Comment by verdverm
They do not change it, from what I have seen, o3 is more hype and marketing than a meaningful step towards models which can exhibit real creativity and reasoning as humans perform it (rather than perceive it, which is the root of the hype)
For example, a small child is completely capable of being told "get in the car" and can understand, navigate, open the door, and get in, with incredibly little energy usage (maybe about the amount of a single potato chip/crisp)

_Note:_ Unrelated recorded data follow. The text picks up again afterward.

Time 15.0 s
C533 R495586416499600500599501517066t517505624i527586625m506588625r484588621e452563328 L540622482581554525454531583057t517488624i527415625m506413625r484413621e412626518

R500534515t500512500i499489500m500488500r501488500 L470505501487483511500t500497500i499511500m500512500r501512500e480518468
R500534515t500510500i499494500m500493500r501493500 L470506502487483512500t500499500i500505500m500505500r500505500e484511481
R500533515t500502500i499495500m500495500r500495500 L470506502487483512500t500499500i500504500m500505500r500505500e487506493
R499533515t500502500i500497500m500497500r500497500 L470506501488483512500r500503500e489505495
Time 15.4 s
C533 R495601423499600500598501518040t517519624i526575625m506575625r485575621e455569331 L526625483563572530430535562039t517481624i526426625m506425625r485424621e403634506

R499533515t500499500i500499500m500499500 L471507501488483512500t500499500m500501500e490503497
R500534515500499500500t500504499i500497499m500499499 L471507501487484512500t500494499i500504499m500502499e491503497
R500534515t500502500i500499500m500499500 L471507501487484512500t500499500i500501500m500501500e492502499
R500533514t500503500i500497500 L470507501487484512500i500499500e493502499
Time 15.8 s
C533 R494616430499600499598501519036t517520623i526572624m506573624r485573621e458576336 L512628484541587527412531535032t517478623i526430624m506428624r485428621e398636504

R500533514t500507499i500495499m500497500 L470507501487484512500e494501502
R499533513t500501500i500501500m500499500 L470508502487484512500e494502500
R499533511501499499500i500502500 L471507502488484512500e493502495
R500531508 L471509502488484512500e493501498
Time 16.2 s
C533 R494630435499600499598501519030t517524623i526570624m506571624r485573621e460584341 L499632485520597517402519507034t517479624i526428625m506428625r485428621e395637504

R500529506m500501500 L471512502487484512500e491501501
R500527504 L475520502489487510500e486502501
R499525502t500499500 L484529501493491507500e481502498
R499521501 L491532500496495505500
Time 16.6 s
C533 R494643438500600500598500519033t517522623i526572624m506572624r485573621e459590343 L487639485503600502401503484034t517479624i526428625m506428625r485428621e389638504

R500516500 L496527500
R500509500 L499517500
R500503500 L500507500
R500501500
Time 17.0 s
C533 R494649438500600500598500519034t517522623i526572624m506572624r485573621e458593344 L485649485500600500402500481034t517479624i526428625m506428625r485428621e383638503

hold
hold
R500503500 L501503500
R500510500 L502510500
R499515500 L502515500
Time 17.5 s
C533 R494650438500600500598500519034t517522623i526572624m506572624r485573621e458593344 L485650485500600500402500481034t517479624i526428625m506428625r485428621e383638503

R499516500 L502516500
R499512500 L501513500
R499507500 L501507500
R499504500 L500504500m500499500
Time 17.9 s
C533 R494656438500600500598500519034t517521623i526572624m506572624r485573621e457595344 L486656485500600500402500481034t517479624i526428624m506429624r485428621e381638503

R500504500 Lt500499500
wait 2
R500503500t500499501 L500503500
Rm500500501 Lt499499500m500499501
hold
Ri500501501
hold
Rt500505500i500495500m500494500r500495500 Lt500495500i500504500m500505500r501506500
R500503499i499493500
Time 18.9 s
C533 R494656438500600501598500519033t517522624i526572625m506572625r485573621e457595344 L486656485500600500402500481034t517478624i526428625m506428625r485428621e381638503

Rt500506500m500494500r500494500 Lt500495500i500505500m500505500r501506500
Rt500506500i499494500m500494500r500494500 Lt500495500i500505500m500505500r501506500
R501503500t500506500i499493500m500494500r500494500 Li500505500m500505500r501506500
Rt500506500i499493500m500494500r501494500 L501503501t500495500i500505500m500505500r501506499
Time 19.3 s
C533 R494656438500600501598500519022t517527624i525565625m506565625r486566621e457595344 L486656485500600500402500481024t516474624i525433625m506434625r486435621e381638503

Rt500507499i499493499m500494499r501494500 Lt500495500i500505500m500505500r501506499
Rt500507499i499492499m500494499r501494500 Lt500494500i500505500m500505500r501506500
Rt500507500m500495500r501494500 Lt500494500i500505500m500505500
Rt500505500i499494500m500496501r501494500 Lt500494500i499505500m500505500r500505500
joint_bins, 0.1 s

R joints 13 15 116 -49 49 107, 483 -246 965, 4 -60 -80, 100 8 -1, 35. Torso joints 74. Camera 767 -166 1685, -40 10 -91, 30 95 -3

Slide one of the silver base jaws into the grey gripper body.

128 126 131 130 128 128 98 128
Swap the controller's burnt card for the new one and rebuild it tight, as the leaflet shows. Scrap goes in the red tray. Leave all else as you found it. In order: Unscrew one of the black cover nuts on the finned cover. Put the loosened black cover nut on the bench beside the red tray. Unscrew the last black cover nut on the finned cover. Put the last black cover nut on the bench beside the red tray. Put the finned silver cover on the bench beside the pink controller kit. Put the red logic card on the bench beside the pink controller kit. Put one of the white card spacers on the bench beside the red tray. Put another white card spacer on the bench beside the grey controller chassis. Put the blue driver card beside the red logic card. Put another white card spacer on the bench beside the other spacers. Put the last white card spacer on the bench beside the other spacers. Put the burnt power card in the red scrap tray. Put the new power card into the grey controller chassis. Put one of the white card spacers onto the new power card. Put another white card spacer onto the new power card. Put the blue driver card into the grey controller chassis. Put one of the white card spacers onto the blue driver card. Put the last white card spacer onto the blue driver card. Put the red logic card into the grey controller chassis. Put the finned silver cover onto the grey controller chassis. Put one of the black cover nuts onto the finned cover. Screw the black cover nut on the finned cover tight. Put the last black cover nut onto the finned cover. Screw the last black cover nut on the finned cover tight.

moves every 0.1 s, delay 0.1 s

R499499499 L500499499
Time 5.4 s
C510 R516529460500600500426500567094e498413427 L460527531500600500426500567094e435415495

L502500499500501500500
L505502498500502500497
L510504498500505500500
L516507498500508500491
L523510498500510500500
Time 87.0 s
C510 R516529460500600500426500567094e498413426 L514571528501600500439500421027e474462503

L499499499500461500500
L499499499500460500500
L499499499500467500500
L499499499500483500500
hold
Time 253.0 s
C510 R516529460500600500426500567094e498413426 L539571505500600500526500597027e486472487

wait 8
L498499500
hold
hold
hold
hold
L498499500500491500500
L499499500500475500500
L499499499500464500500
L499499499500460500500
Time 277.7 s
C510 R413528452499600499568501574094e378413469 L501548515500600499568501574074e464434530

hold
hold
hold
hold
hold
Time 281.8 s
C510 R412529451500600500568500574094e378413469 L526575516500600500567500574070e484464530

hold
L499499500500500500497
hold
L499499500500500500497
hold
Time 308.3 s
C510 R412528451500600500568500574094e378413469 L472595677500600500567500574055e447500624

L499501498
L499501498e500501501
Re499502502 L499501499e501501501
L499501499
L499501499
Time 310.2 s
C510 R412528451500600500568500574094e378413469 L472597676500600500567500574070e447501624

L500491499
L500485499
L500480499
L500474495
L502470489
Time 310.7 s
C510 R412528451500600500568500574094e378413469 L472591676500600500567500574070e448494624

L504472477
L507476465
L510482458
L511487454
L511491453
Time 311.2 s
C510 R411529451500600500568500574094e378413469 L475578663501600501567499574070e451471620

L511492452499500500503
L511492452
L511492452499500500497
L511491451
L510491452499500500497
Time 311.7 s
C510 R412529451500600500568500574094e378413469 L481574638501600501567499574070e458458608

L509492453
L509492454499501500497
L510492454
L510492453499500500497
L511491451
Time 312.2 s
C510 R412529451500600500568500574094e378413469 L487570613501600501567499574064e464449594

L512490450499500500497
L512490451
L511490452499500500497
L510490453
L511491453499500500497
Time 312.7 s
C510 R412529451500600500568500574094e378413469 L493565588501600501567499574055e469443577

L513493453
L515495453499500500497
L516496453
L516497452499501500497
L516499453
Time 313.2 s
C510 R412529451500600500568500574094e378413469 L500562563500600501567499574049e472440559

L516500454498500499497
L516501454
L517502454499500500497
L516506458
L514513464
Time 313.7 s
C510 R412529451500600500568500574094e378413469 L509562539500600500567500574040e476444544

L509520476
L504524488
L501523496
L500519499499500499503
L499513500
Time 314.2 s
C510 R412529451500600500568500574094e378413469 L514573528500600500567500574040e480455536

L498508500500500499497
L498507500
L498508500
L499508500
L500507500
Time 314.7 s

Now consider what I have been working on recently (1) evaluating secops tools from both a technical and business perspective (2) prototyping and creating an RFC for the next version of our DX at the org. They are very far from this capability because it involves so many competing incentives, trade offs, and not just the context of the current state of code, but also the history and vision. Crafting that vision is especially beyond what a foundation in transformers can offer. They are in essence an averaging and sequence prediction algorithm
These tools are useful, even provide an ROI, but by no means anywhere close to what I would call intelligent.
Would love to know if you know any other papers like:
Faith and Fate: Limits of Transformers on Compositionality https://arxiv.org/abs/2305.18654
Maybe the analogy is something with gold mining. We could pretend that the machines that mine gold are actually creating gold. Pretending the entire gold mining sector is instead a discovery of alchemy.
Maybe the way alchemy kind of leads to chemistry is the analogy that applies?
I don't even know if that is right though.
The intelligence is in the training data. The model then is extracting the intelligence.
We can't forget Feynman's ideas here that we aren't going to make a robot cheetah that runs fast. We will make a machine that uses wheels. Viewing things through the lense of a cheetah is a category error.
While I agree completely with you we very well both might be completely and utterly wrong. A category error on what intelligence "is".